聖紋の花姫

左安倍虎

ヒベルニアの調香師

 頬を上気させながら、カルナは王宮庭園への道を急いでいた。

 最近ようやく一級国家調香師の試験に合格したため、この王宮庭園への出入りを許されたのだ。

 入口近くに咲き誇る谷ラベンダーの香りに目を細めながら、カルナは庭園の中へと歩みを進める。

 

 ヒベルニア王国では香道が盛んだ。調香師が草花から抽出した素材から作り出す独自の精油は精神安定から安眠、そして免疫力の増加など幅広い効能を持つことが知られており、その技術は他国の追随を許さない。そんな恵まれた環境で働けることをカルナは誇りに思っていた。


(ええと、ヒベルニアヤマユリはどこかな)

 

 世界各国の草花が咲き乱れる王宮庭園の中で目的の花を探すのは簡単ではない。本当は名札でもつけていてくれれば楽なのだが、必要な花を素早く探し当てる能力も調香師に求められる資質のひとつだ。

 庭園の端を時計回りにしばらく歩くと、薄桃色の百合が逆さに垂れている一角があり、カルナはそこで足を止めた。


「薄紅色に細い白線……うーん、実際に見たことなんてないからなあ」

 

 ついカルナの口から独り言が漏れていた。香道長からヒベルニアヤマユリの特徴については聞いているものの、実物を見たことのないカルナにはただのヤマユリとの区別が難しい。

 淡い紅色をにじませるヤマユリはそこらへんに咲いているけれど、この中からヒベルニアヤマユリを見つけ出すのは至難の業だとカルナには思えた。


「もしかして、お探しの花はこちらではないですか?」

 

 カルナの背後から優しげな声がふりかかった。振り返ると、そこには白皙の青年が微笑を浮かべてたたずんでいた。黒曜石のごとき黒髪はまっすぐにその背中に流れ、名匠が大理石から切り出したような顔面の造形美をさらに際立たせている。あまりに整った青年の容姿に、カルナは思わず息を呑んだ。


「ああ、すみません、驚かせてしまいましたね」


 青年の指さした先に咲いている百合の薄紅色の花弁には、一筋の白線が走っている。これは確かにカルナの探していたヒベルニアヤマユリに違いない。

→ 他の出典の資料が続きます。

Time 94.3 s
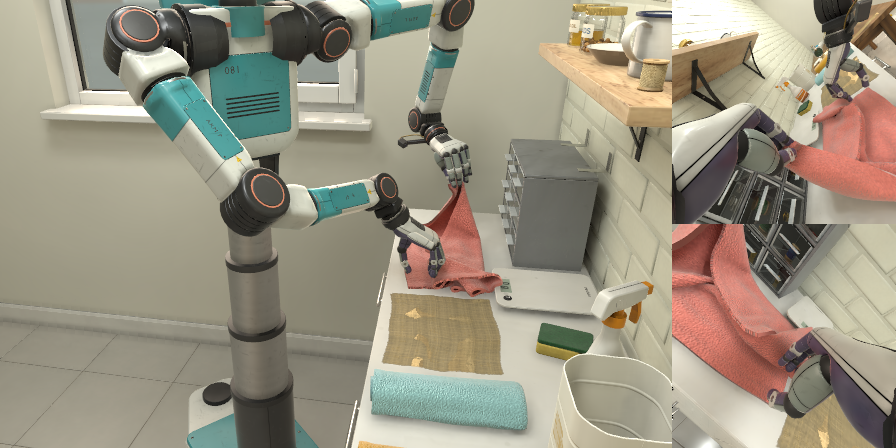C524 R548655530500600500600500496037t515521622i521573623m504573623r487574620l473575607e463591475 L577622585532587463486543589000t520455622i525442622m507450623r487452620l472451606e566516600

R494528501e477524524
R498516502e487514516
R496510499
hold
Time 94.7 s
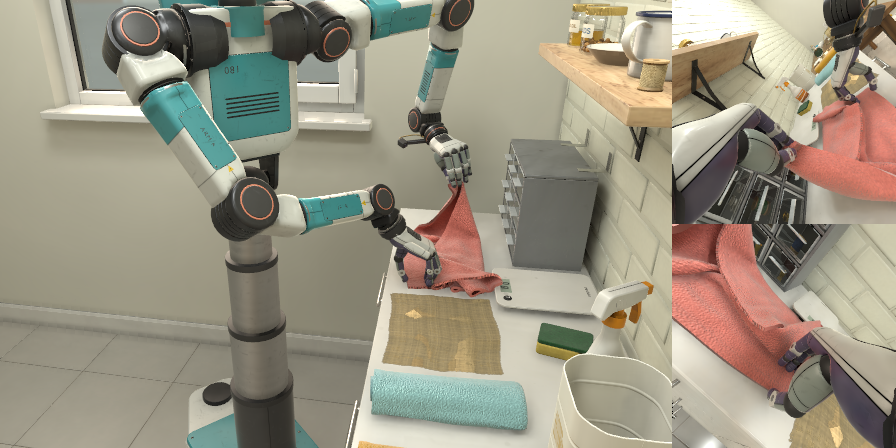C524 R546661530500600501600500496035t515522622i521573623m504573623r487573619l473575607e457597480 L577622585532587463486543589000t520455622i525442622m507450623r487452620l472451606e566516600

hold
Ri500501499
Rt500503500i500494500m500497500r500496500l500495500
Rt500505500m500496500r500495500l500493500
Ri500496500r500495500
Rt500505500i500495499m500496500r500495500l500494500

「どうして、私がこれを探してるってわかったんですか?」

「こちらには調香師の方がよくこの花を探しに訪れるのでね」


 青年はよくこの庭園を訪れているらしい。


「あ、やっぱりわかっちゃいましたか」


 今日は休日だから普段着で訪れていたのに、花の香を嗅ぎまわる仕草から青年はカルナが調香師だとすぐに見抜いたようだ。


「あなたは、よくこちらに訪れるんですか」

「ええ、ここは落ち着けますからね。こうして花を眺めながら過ごす時間が、僕の一番の楽しみなんですよ」

「調香師の方じゃないですよね?ここに出入りしているということは、非番の衛士さんですか?」


 カルナは思いついたことを言ってみた。青年は穏やかな笑みを絶やさないが、その瞳の奥にはどこか鋭さも感じさせる光がある。

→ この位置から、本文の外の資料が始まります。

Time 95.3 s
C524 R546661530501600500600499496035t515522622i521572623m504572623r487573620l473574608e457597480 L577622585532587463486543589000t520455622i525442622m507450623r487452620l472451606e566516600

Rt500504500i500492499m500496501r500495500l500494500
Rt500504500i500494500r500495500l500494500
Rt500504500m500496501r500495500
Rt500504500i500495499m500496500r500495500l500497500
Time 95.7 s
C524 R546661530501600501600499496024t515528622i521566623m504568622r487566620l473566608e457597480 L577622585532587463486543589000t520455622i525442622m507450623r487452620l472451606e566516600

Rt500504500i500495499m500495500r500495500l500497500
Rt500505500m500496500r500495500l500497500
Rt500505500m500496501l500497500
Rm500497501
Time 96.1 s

「衛士、か。彼らほど何を守るべきかはっきり決まっている立場なら、僕も楽なんですけどね」

「ということは、植物学者さんとか?」

「植物の探求に一生をかけることができるなら、それは理想の生涯と言えるかもしれない。でも、今の僕にはそれはできないんです」

「うーん……じゃあ何だろう?ここに自由に立ち入ることができて、花が好きな人と言ったら……」


 カルナが首をかしげながら推理を働かせていると、白皙の青年はカルナの右手の方向を指さした。

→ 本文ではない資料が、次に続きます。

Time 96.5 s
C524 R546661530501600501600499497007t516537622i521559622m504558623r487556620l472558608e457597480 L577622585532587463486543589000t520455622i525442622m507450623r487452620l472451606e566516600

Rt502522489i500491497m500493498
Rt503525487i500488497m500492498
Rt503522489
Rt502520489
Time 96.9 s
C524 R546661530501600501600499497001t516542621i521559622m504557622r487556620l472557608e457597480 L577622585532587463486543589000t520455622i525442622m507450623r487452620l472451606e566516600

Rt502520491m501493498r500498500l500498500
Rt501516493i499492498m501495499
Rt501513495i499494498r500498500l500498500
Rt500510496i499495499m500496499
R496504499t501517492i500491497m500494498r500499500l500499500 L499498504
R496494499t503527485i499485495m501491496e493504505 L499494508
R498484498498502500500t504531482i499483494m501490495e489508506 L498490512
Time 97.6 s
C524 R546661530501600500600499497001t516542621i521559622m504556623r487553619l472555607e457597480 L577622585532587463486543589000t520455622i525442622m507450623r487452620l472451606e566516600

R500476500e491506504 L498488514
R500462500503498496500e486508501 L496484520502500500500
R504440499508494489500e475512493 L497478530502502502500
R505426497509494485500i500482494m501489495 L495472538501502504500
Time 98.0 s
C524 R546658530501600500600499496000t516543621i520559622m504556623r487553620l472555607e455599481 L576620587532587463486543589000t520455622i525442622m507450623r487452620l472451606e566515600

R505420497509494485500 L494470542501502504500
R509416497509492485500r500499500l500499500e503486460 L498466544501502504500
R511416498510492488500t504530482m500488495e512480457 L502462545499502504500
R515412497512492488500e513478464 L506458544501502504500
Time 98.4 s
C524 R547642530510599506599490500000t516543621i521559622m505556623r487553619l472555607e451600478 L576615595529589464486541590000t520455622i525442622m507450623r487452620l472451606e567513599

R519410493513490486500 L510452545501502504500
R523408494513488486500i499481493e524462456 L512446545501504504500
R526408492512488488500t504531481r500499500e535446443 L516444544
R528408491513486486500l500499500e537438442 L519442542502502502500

「立ち話もなんですし、よければあちらに座って話しませんか」


 青年の指さした方向には、大理石で作られた椅子があった。カルナは勢いよくうなづくと、青年の示した方向へ歩き出した。


「へえ、花のこと、ずいぶんお詳しいんですね。私なんかよりずっと」


 カルナは青年の名も聞かないまま、いつの間にか半時ほども青年と話し込んでいた。青年の知識は草花の種類からそれぞれの薬効、地域ごとの分布など幅広い範囲に及んでいて、職業柄草花に詳しいカルナも目を開かれる思いだった。


「でも、やっぱり何をしてる方なのかは教えてくれないんですね」

「人には、知らないほうがいいことだってあるものですよ」

「これは知っておいたほうがいいことだと思いますけど」


 カルナは表情を引き締めた。いくら感じの良い青年でも、正体不明な人といつまでも話し込んでいるのは一抹の不安が残る。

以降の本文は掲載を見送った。